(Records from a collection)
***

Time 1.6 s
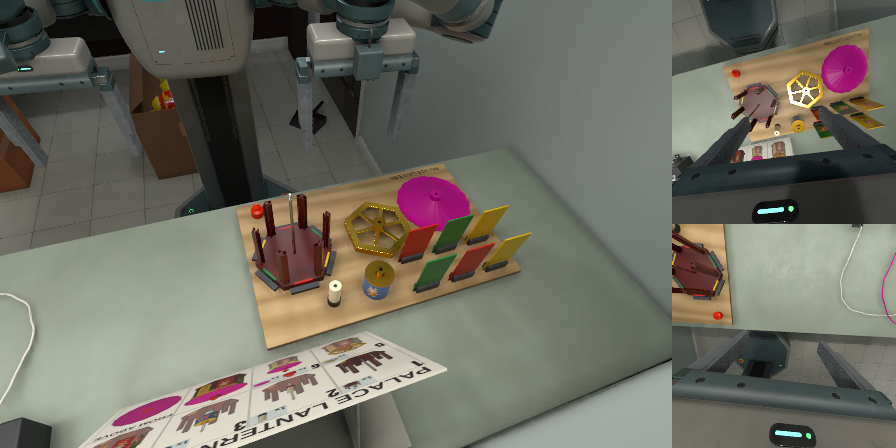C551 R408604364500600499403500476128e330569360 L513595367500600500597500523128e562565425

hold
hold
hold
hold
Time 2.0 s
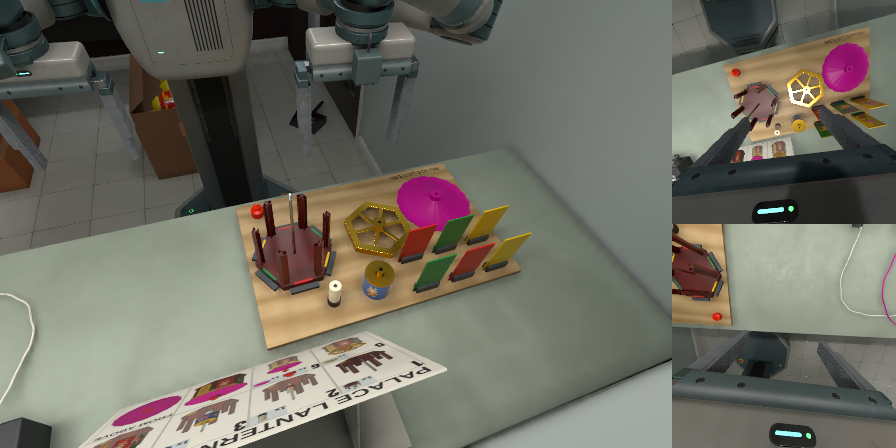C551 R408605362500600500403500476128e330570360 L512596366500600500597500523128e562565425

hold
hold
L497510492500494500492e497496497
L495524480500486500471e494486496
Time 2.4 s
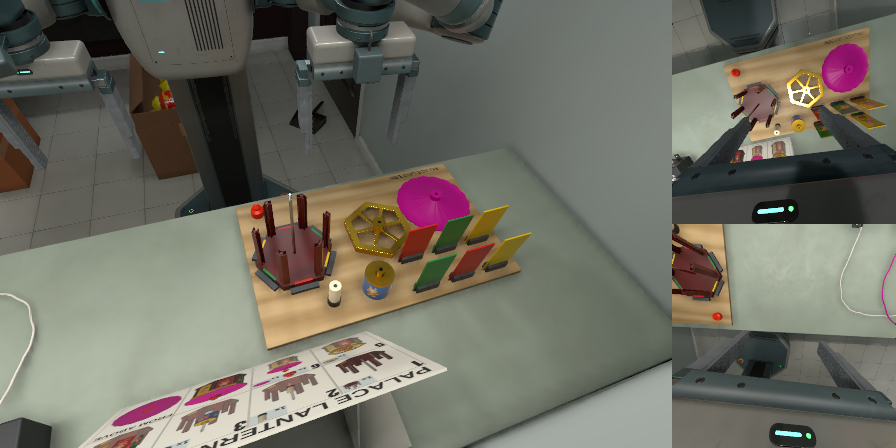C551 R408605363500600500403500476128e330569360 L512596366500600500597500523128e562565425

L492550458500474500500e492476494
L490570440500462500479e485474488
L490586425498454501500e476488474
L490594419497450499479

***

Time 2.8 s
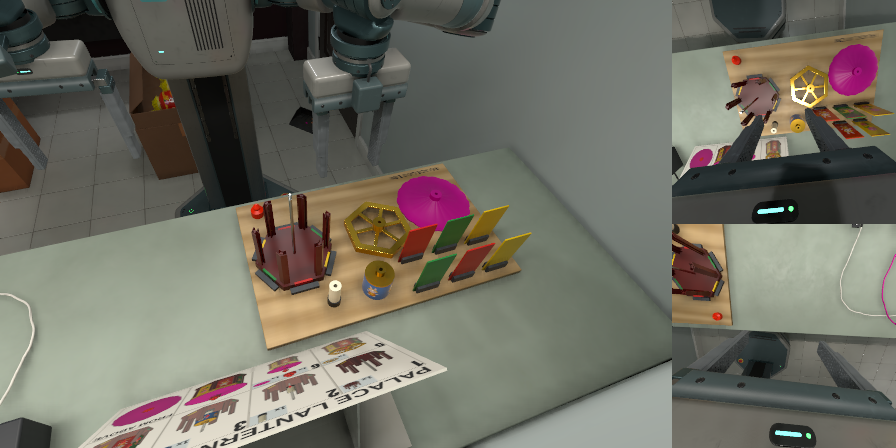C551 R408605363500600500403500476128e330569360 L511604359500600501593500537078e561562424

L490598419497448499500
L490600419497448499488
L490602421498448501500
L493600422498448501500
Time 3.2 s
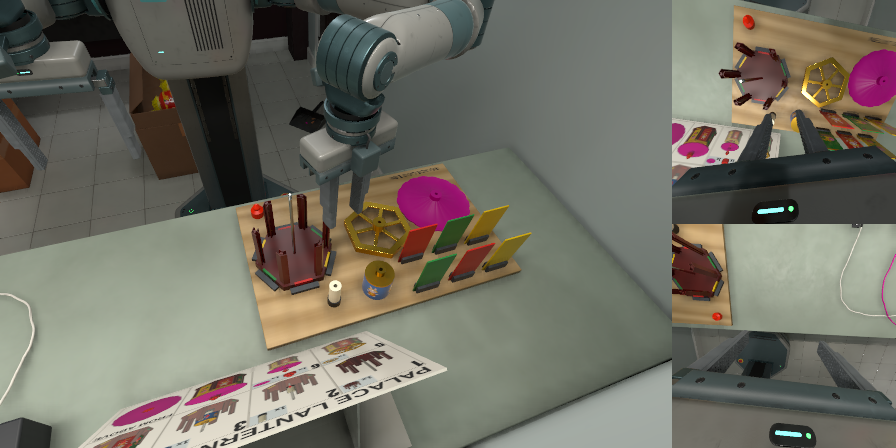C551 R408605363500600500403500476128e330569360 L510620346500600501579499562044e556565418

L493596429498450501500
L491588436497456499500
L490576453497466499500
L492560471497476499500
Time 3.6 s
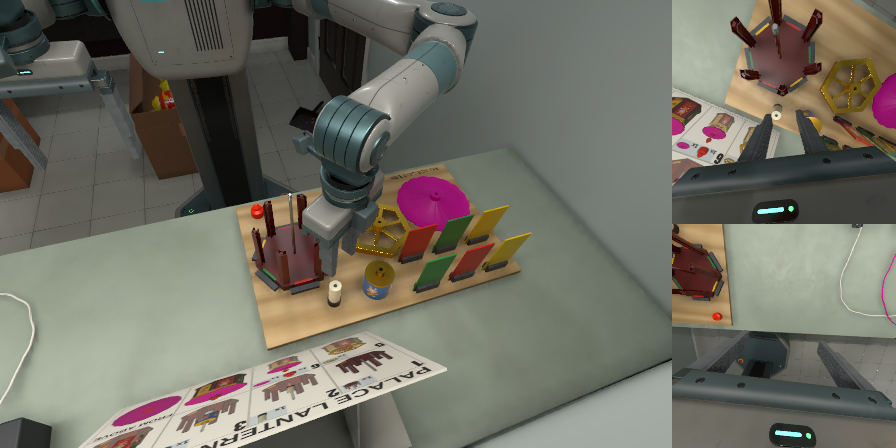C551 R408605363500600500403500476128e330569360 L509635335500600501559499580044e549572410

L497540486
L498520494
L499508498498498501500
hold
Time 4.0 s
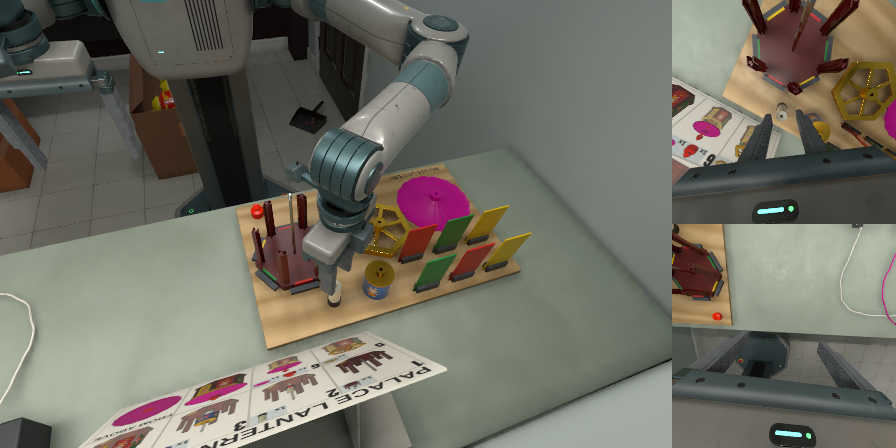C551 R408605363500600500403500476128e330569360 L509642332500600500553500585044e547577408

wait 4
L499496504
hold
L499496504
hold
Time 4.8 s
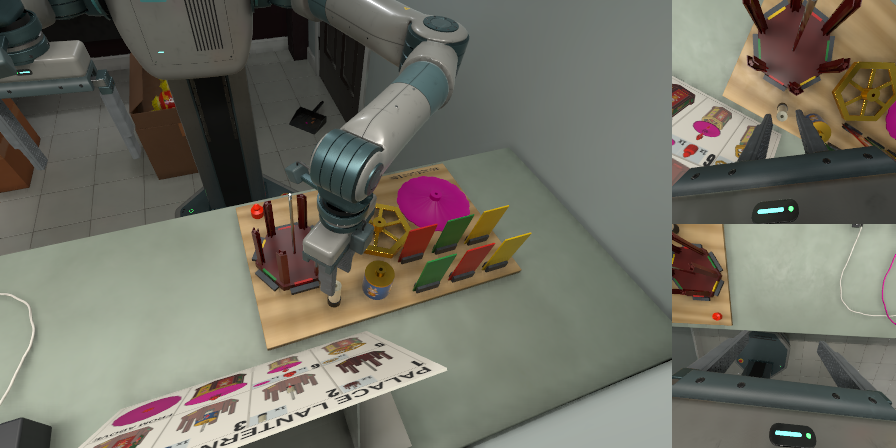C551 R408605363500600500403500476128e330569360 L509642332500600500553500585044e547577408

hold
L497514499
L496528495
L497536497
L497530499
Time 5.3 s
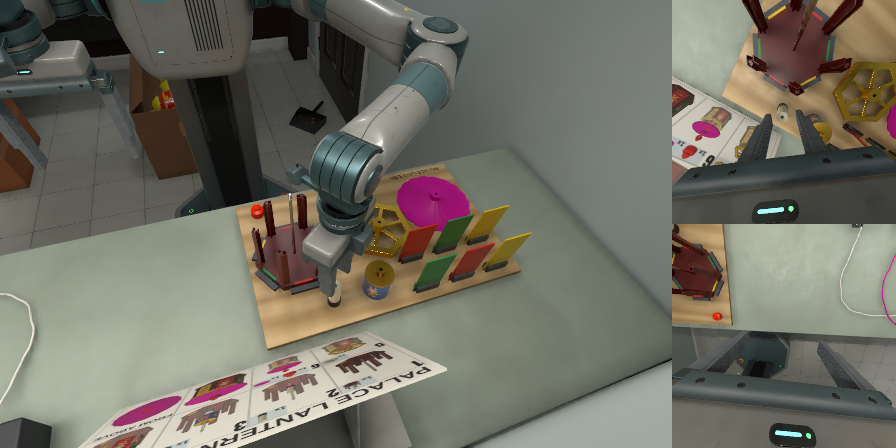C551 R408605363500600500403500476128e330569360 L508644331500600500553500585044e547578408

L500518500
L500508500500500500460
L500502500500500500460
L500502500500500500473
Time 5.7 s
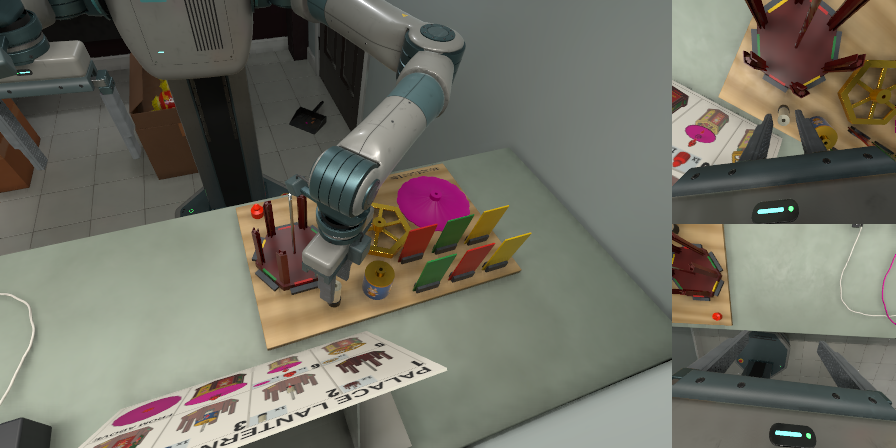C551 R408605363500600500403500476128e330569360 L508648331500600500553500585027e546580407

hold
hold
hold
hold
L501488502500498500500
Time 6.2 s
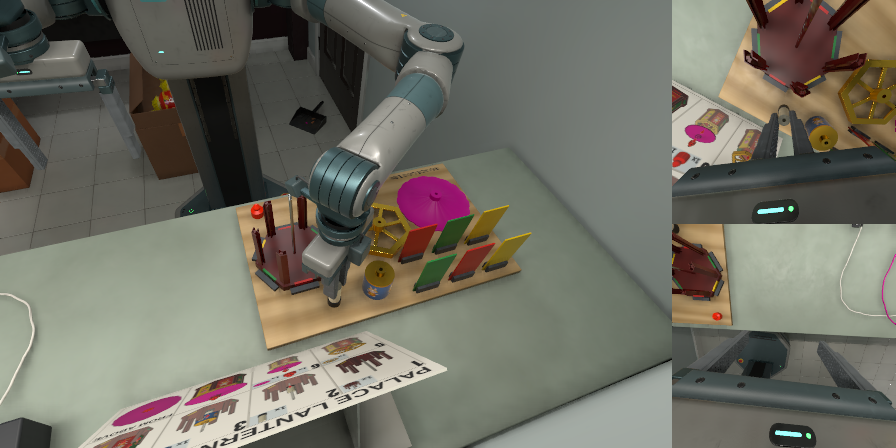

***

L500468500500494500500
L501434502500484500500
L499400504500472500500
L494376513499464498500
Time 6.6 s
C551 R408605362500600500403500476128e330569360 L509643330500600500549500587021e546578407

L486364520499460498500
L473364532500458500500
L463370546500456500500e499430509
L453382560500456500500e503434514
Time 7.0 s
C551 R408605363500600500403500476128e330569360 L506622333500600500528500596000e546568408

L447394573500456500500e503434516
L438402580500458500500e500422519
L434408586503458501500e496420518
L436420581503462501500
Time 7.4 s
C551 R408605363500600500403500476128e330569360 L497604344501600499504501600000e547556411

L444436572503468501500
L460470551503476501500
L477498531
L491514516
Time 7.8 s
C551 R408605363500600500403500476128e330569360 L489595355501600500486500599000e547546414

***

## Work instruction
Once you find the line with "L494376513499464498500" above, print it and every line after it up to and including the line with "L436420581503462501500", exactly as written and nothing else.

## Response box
L494376513499464498500
Time 6.6 s
C551 R408605362500600500403500476128e330569360 L509643330500600500549500587021e546578407

L486364520499460498500
L473364532500458500500
L463370546500456500500e499430509
L453382560500456500500e503434514
Time 7.0 s
C551 R408605363500600500403500476128e330569360 L506622333500600500528500596000e546568408

L447394573500456500500e503434516
L438402580500458500500e500422519
L434408586503458501500e496420518
L436420581503462501500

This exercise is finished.